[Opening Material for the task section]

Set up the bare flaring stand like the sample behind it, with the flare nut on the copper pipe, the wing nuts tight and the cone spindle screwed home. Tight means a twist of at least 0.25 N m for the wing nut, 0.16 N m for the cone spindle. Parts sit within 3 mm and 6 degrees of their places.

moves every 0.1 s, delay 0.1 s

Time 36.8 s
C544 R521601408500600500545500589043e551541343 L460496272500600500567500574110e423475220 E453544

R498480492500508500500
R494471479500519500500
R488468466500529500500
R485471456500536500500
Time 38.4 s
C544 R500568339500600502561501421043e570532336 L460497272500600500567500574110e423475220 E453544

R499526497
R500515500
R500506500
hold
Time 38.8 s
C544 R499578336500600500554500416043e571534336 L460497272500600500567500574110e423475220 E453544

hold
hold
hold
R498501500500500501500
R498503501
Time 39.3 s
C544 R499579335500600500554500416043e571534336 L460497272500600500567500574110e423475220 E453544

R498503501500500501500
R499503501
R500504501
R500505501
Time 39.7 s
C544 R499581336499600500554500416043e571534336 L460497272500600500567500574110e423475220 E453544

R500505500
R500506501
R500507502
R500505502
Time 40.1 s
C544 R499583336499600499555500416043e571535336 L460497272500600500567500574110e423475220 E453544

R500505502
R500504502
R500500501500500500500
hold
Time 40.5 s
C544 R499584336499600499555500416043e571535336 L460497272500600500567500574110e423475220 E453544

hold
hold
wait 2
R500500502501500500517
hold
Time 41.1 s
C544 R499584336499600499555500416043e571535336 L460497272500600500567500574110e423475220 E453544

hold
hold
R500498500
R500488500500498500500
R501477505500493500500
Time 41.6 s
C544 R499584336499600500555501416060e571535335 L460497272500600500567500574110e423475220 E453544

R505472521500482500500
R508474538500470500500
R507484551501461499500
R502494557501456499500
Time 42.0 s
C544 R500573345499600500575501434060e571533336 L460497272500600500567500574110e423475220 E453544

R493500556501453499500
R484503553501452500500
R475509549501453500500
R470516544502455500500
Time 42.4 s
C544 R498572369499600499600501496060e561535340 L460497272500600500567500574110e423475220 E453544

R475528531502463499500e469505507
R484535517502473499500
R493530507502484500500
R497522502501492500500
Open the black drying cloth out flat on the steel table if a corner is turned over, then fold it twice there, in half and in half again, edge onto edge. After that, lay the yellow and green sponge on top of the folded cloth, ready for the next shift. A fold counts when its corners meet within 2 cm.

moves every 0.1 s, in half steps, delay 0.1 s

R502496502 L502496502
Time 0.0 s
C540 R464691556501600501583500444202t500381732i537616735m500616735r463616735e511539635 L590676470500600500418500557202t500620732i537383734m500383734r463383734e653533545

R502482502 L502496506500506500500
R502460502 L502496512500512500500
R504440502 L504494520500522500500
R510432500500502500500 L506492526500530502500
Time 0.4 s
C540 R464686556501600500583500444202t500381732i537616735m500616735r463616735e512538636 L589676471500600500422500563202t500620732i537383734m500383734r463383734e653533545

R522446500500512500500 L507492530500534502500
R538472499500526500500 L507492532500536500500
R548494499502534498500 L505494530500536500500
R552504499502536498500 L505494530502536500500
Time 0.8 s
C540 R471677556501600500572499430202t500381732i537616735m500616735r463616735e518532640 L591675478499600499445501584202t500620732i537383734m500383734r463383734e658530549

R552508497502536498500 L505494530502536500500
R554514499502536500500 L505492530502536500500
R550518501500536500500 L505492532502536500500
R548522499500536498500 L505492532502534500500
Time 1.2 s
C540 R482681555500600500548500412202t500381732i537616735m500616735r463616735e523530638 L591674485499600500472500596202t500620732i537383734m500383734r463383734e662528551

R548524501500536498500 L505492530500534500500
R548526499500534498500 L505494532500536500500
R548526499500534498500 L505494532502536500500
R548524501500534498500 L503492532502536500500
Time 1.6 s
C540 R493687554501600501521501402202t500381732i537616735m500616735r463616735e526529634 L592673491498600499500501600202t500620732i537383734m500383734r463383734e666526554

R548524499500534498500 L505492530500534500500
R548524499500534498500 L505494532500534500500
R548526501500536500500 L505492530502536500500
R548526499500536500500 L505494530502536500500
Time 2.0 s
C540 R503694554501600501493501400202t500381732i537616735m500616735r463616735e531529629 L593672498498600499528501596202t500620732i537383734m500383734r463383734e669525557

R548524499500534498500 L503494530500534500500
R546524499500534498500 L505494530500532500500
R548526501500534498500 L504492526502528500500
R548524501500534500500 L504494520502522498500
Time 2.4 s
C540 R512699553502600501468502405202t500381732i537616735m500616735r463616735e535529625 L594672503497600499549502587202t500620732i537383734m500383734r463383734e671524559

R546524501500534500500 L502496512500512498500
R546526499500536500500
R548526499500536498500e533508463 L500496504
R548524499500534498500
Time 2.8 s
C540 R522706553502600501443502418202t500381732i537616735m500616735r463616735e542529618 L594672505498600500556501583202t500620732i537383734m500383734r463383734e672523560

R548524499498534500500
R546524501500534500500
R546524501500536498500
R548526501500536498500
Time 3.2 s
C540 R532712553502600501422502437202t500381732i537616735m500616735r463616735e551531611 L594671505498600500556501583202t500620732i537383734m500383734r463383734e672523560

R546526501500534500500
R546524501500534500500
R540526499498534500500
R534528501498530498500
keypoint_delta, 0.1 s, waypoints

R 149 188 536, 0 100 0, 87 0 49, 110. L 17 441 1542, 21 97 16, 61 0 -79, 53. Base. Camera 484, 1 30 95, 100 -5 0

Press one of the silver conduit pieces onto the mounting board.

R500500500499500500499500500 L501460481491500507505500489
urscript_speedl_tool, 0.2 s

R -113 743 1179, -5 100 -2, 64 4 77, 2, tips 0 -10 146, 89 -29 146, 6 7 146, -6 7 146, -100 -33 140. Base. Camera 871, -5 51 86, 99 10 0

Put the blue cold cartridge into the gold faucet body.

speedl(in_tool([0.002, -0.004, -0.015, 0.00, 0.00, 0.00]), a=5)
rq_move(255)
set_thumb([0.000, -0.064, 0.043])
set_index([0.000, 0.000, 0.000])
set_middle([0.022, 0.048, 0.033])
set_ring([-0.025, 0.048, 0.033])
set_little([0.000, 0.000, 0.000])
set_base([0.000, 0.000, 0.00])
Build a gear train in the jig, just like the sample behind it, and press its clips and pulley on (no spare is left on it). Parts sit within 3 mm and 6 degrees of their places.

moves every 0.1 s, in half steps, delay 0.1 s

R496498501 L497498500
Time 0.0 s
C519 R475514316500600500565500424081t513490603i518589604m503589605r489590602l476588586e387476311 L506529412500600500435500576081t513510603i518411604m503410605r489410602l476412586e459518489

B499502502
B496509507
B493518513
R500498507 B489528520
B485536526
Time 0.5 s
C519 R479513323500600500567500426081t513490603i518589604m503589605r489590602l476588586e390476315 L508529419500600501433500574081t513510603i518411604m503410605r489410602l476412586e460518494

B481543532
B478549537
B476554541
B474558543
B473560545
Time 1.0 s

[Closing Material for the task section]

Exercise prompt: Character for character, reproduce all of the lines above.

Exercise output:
Set up the bare flaring stand like the sample behind it, with the flare nut on the copper pipe, the wing nuts tight and the cone spindle screwed home. Tight means a twist of at least 0.25 N m for the wing nut, 0.16 N m for the cone spindle. Parts sit within 3 mm and 6 degrees of their places.

moves every 0.1 s, delay 0.1 s

Time 36.8 s
C544 R521601408500600500545500589043e551541343 L460496272500600500567500574110e423475220 E453544

R498480492500508500500
R494471479500519500500
R488468466500529500500
R485471456500536500500
Time 38.4 s
C544 R500568339500600502561501421043e570532336 L460497272500600500567500574110e423475220 E453544

R499526497
R500515500
R500506500
hold
Time 38.8 s
C544 R499578336500600500554500416043e571534336 L460497272500600500567500574110e423475220 E453544

hold
hold
hold
R498501500500500501500
R498503501
Time 39.3 s
C544 R499579335500600500554500416043e571534336 L460497272500600500567500574110e423475220 E453544

R498503501500500501500
R499503501
R500504501
R500505501
Time 39.7 s
C544 R499581336499600500554500416043e571534336 L460497272500600500567500574110e423475220 E453544

R500505500
R500506501
R500507502
R500505502
Time 40.1 s
C544 R499583336499600499555500416043e571535336 L460497272500600500567500574110e423475220 E453544

R500505502
R500504502
R500500501500500500500
hold
Time 40.5 s
C544 R499584336499600499555500416043e571535336 L460497272500600500567500574110e423475220 E453544

hold
hold
wait 2
R500500502501500500517
hold
Time 41.1 s
C544 R499584336499600499555500416043e571535336 L460497272500600500567500574110e423475220 E453544

hold
hold
R500498500
R500488500500498500500
R501477505500493500500
Time 41.6 s
C544 R499584336499600500555501416060e571535335 L460497272500600500567500574110e423475220 E453544

R505472521500482500500
R508474538500470500500
R507484551501461499500
R502494557501456499500
Time 42.0 s
C544 R500573345499600500575501434060e571533336 L460497272500600500567500574110e423475220 E453544

R493500556501453499500
R484503553501452500500
R475509549501453500500
R470516544502455500500
Time 42.4 s
C544 R498572369499600499600501496060e561535340 L460497272500600500567500574110e423475220 E453544

R475528531502463499500e469505507
R484535517502473499500
R493530507502484500500
R497522502501492500500
Open the black drying cloth out flat on the steel table if a corner is turned over, then fold it twice there, in half and in half again, edge onto edge. After that, lay the yellow and green sponge on top of the folded cloth, ready for the next shift. A fold counts when its corners meet within 2 cm.

moves every 0.1 s, in half steps, delay 0.1 s

R502496502 L502496502
Time 0.0 s
C540 R464691556501600501583500444202t500381732i537616735m500616735r463616735e511539635 L590676470500600500418500557202t500620732i537383734m500383734r463383734e653533545

R502482502 L502496506500506500500
R502460502 L502496512500512500500
R504440502 L504494520500522500500
R510432500500502500500 L506492526500530502500
Time 0.4 s
C540 R464686556501600500583500444202t500381732i537616735m500616735r463616735e512538636 L589676471500600500422500563202t500620732i537383734m500383734r463383734e653533545

R522446500500512500500 L507492530500534502500
R538472499500526500500 L507492532500536500500
R548494499502534498500 L505494530500536500500
R552504499502536498500 L505494530502536500500
Time 0.8 s
C540 R471677556501600500572499430202t500381732i537616735m500616735r463616735e518532640 L591675478499600499445501584202t500620732i537383734m500383734r463383734e658530549

R552508497502536498500 L505494530502536500500
R554514499502536500500 L505492530502536500500
R550518501500536500500 L505492532502536500500
R548522499500536498500 L505492532502534500500
Time 1.2 s
C540 R482681555500600500548500412202t500381732i537616735m500616735r463616735e523530638 L591674485499600500472500596202t500620732i537383734m500383734r463383734e662528551

R548524501500536498500 L505492530500534500500
R548526499500534498500 L505494532500536500500
R548526499500534498500 L505494532502536500500
R548524501500534498500 L503492532502536500500
Time 1.6 s
C540 R493687554501600501521501402202t500381732i537616735m500616735r463616735e526529634 L592673491498600499500501600202t500620732i537383734m500383734r463383734e666526554

R548524499500534498500 L505492530500534500500
R548524499500534498500 L505494532500534500500
R548526501500536500500 L505492530502536500500
R548526499500536500500 L505494530502536500500
Time 2.0 s
C540 R503694554501600501493501400202t500381732i537616735m500616735r463616735e531529629 L593672498498600499528501596202t500620732i537383734m500383734r463383734e669525557

R548524499500534498500 L503494530500534500500
R546524499500534498500 L505494530500532500500
R548526501500534498500 L504492526502528500500
R548524501500534500500 L504494520502522498500
Time 2.4 s
C540 R512699553502600501468502405202t500381732i537616735m500616735r463616735e535529625 L594672503497600499549502587202t500620732i537383734m500383734r463383734e671524559

R546524501500534500500 L502496512500512498500
R546526499500536500500
R548526499500536498500e533508463 L500496504
R548524499500534498500
Time 2.8 s
C540 R522706553502600501443502418202t500381732i537616735m500616735r463616735e542529618 L594672505498600500556501583202t500620732i537383734m500383734r463383734e672523560

R548524499498534500500
R546524501500534500500
R546524501500536498500
R548526501500536498500
Time 3.2 s
C540 R532712553502600501422502437202t500381732i537616735m500616735r463616735e551531611 L594671505498600500556501583202t500620732i537383734m500383734r463383734e672523560

R546526501500534500500
R546524501500534500500
R540526499498534500500
R534528501498530498500
keypoint_delta, 0.1 s, waypoints

R 149 188 536, 0 100 0, 87 0 49, 110. L 17 441 1542, 21 97 16, 61 0 -79, 53. Base. Camera 484, 1 30 95, 100 -5 0

Press one of the silver conduit pieces onto the mounting board.

R500500500499500500499500500 L501460481491500507505500489
urscript_speedl_tool, 0.2 s

R -113 743 1179, -5 100 -2, 64 4 77, 2, tips 0 -10 146, 89 -29 146, 6 7 146, -6 7 146, -100 -33 140. Base. Camera 871, -5 51 86, 99 10 0

Put the blue cold cartridge into the gold faucet body.

speedl(in_tool([0.002, -0.004, -0.015, 0.00, 0.00, 0.00]), a=5)
rq_move(255)
set_thumb([0.000, -0.064, 0.043])
set_index([0.000, 0.000, 0.000])
set_middle([0.022, 0.048, 0.033])
set_ring([-0.025, 0.048, 0.033])
set_little([0.000, 0.000, 0.000])
set_base([0.000, 0.000, 0.00])
Build a gear train in the jig, just like the sample behind it, and press its clips and pulley on (no spare is left on it). Parts sit within 3 mm and 6 degrees of their places.

moves every 0.1 s, in half steps, delay 0.1 s

R496498501 L497498500
Time 0.0 s
C519 R475514316500600500565500424081t513490603i518589604m503589605r489590602l476588586e387476311 L506529412500600500435500576081t513510603i518411604m503410605r489410602l476412586e459518489

B499502502
B496509507
B493518513
R500498507 B489528520
B485536526
Time 0.5 s
C519 R479513323500600500567500426081t513490603i518589604m503589605r489590602l476588586e390476315 L508529419500600501433500574081t513510603i518411604m503410605r489410602l476412586e460518494

B481543532
B478549537
B476554541
B474558543
B473560545
Time 1.0 s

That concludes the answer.